SIONYX Nightwave, strong low light performance
SIONYX’s Nightwave camera is the company’s first fixed mount, marine, night vision camera. It builds on the strong low-light performance of the company’s Aurora handheld spotting scopes in a more traditional marine form factor. I’ve had the camera out on some inky dark nights and been pleased with the performance.
I was first introduced to SIONYX’s night vision products during a demo ride at the 2018 Fort Lauderdale Boat Show. That ride left me impressed with their technology and wanting for a mounted version of the camera. I’ve had an Aurora since then and have used it sporadically. I keep it on Panbo((at) and find it useful in the dark, but I also find that its utility is limited by the spotting scope form factor. The Aurora can stream to a Wi-Fi-connected mobile device, but I’ve found that WiFi connection is troublesome.
Last year SIONYX announced a new, fixed-mount camera that not only closes the gap in mounting options but also significantly improves performance. The $1,495 Nightwave offers a 1280×1024 BSI CMOS sensor that SIONYX says can produce a usable image with less than one millilux of light via the 16mm, f1.4 lens. A millilux is the light of a moonless, overcast night. The camera produces a maximum of 30hz or 30 frames per second.

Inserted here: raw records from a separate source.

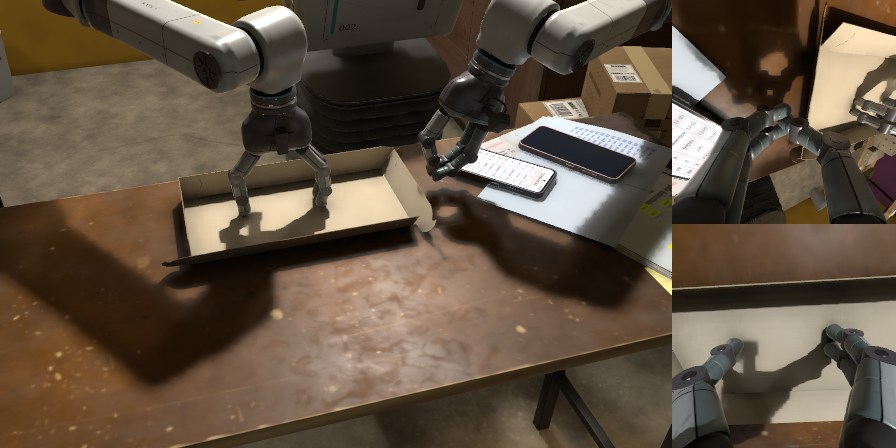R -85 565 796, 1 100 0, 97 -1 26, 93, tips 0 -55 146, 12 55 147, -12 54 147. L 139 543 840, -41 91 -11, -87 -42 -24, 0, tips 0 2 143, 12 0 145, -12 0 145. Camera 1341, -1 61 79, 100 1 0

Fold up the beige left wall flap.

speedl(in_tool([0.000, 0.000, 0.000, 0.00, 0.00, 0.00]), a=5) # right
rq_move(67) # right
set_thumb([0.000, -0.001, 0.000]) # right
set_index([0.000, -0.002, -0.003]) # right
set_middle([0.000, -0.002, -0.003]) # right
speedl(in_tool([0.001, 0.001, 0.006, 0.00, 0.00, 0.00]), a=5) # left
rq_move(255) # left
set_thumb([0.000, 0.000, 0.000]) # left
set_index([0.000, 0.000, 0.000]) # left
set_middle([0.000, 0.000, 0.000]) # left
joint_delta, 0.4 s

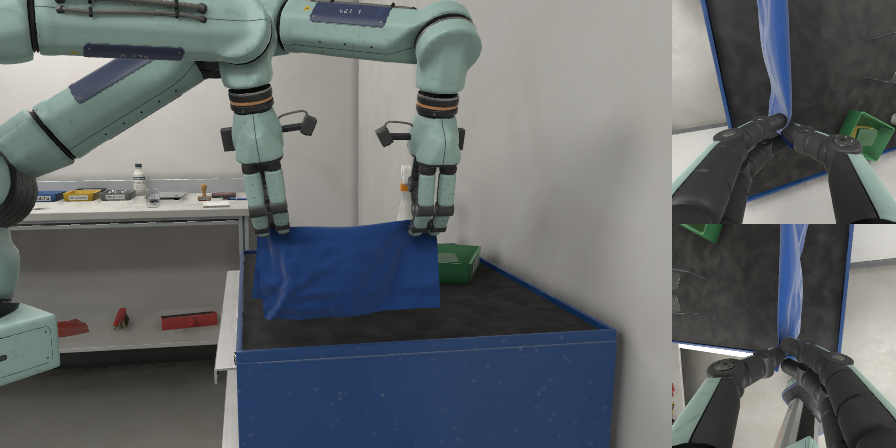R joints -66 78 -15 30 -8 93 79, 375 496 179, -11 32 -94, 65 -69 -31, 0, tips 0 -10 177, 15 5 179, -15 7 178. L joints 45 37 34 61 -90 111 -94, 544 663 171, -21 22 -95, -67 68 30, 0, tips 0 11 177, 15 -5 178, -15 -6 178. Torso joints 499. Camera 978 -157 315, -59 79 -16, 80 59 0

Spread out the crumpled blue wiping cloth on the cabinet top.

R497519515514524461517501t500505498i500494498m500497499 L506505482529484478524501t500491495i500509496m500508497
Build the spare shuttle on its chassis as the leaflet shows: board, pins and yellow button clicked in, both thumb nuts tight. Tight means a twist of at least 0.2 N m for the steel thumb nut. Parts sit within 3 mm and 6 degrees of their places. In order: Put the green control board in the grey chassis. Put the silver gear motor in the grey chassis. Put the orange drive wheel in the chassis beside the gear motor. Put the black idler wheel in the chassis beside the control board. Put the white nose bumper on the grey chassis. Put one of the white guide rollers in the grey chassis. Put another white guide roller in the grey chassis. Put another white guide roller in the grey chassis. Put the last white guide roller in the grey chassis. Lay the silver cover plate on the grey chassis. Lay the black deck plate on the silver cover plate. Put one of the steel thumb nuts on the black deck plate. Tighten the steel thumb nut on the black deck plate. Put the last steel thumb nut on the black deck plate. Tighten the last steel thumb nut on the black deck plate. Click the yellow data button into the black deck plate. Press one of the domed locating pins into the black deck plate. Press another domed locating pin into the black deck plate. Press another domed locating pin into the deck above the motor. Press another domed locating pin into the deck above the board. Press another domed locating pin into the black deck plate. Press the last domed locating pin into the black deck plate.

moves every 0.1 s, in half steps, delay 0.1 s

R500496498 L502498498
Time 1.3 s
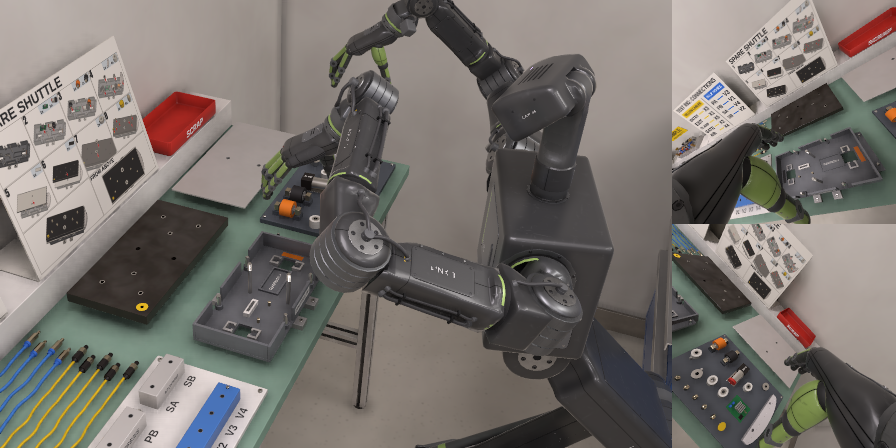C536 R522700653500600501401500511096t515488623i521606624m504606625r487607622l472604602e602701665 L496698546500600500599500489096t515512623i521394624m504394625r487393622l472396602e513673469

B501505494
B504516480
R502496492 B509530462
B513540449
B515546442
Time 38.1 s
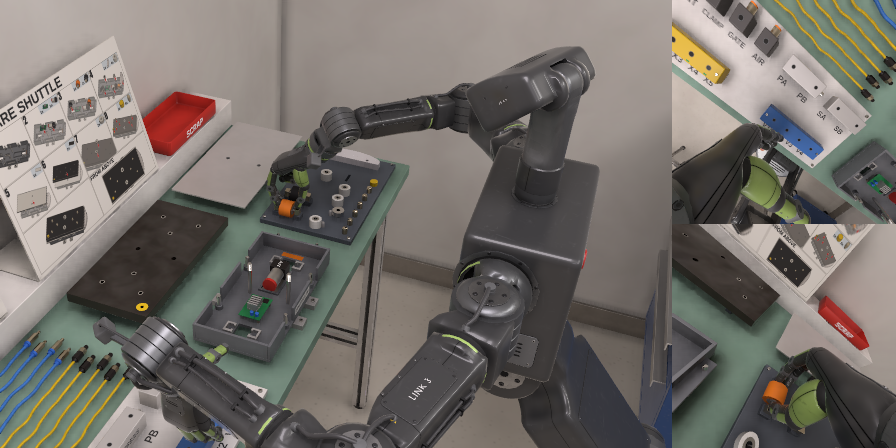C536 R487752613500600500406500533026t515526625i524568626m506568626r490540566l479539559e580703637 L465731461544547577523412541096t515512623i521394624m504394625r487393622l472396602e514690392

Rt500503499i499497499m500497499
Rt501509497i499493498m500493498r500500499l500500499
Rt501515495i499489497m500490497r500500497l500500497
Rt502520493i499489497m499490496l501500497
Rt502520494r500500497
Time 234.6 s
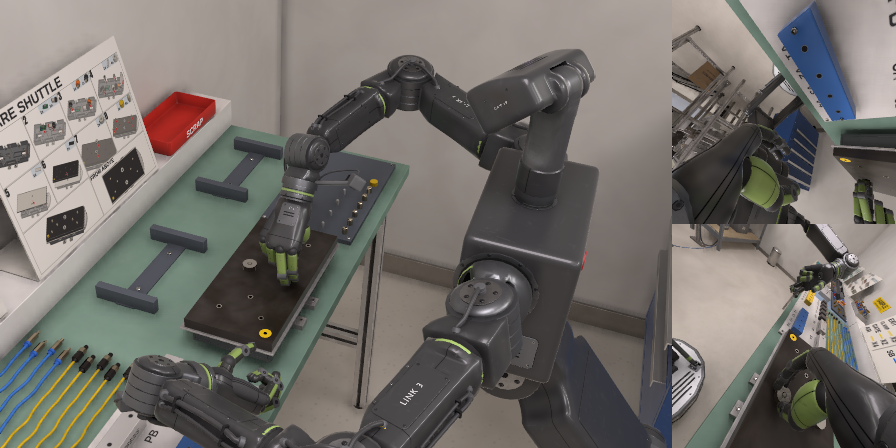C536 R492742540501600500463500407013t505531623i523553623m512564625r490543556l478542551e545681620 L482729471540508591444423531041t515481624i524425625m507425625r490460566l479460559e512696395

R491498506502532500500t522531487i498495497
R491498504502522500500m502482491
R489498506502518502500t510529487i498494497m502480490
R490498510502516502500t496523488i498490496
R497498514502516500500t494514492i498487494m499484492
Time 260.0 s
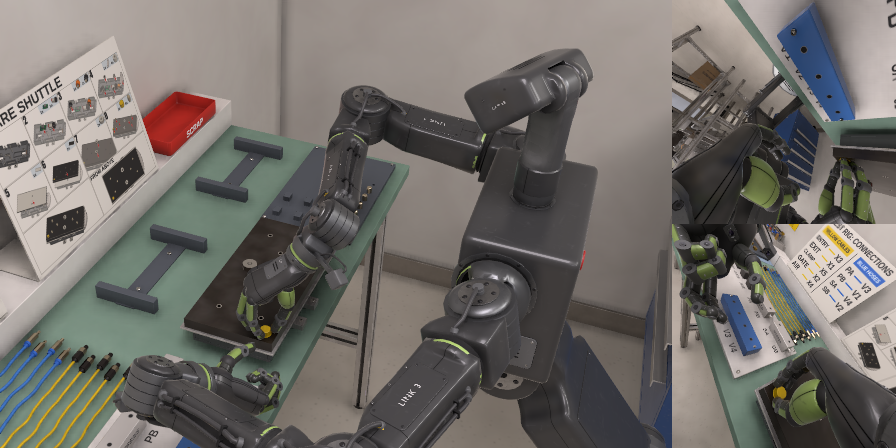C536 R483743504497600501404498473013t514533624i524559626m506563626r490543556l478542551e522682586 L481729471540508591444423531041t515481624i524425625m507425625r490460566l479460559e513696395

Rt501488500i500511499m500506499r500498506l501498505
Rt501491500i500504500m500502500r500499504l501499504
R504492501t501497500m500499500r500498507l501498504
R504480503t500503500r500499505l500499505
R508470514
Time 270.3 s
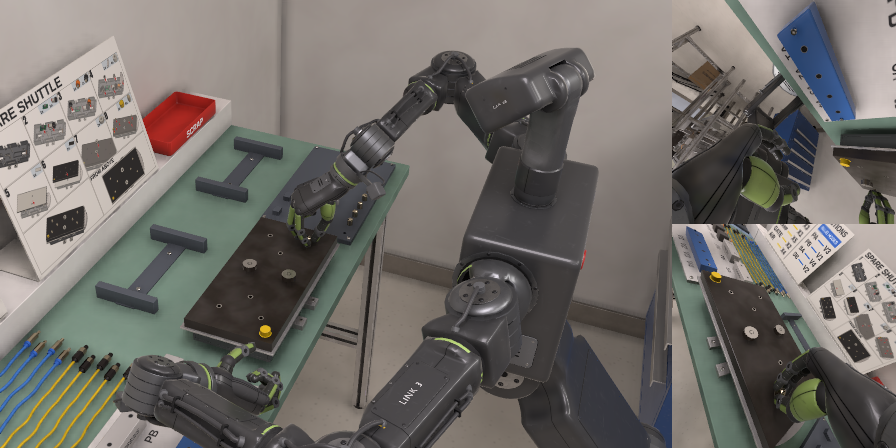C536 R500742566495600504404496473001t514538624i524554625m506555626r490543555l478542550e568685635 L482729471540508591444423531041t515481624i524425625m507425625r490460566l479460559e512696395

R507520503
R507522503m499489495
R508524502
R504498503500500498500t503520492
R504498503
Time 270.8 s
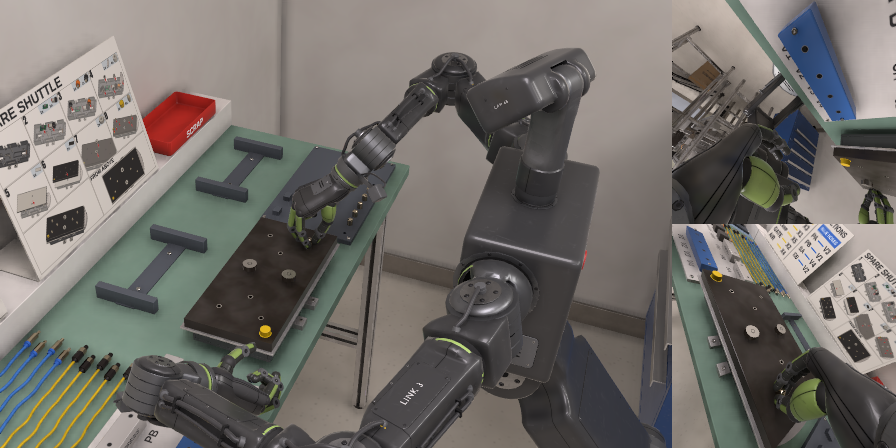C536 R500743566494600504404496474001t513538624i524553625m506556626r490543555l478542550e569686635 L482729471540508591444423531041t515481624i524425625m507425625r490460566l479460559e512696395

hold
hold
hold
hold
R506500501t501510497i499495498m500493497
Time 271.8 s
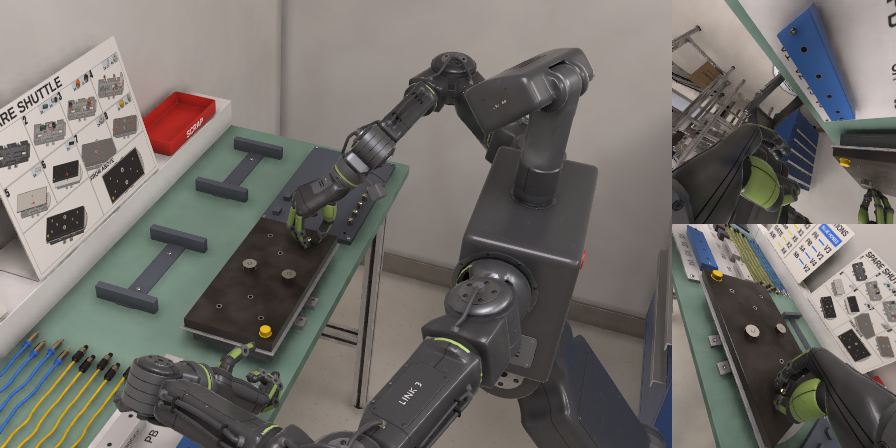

The five-inch diameter, six-inch tall dome camera is compact and light. It offers either mounting via four blind holes in the bottom of the unit or a 1/4-20 threaded hole. I’m using a 1/4-20 clamp mount and it has held the sub two-pound camera nicely.
Nightwave is a fixed camera with manual focus. So, once set in place, you will have a fixed 44-degree field of view. Although the camera is manual focus, I set the focus once and never needed to adjust focus again. In fact, I’d forgotten it was manual focus until I wrote this review.
The camera outputs via an analog video output or WiFi connectivity for use with their app on a tablet or phone. Those two connectivity options come as a bit of a disappointment. I am hoping for HTML5 output or RTSP or similar streaming protocols to enable streaming the camera’s output to installed MFDs on the boat. But, since the camera’s connection will be made via WiFi, the only wiring I needed to complete was supplying power.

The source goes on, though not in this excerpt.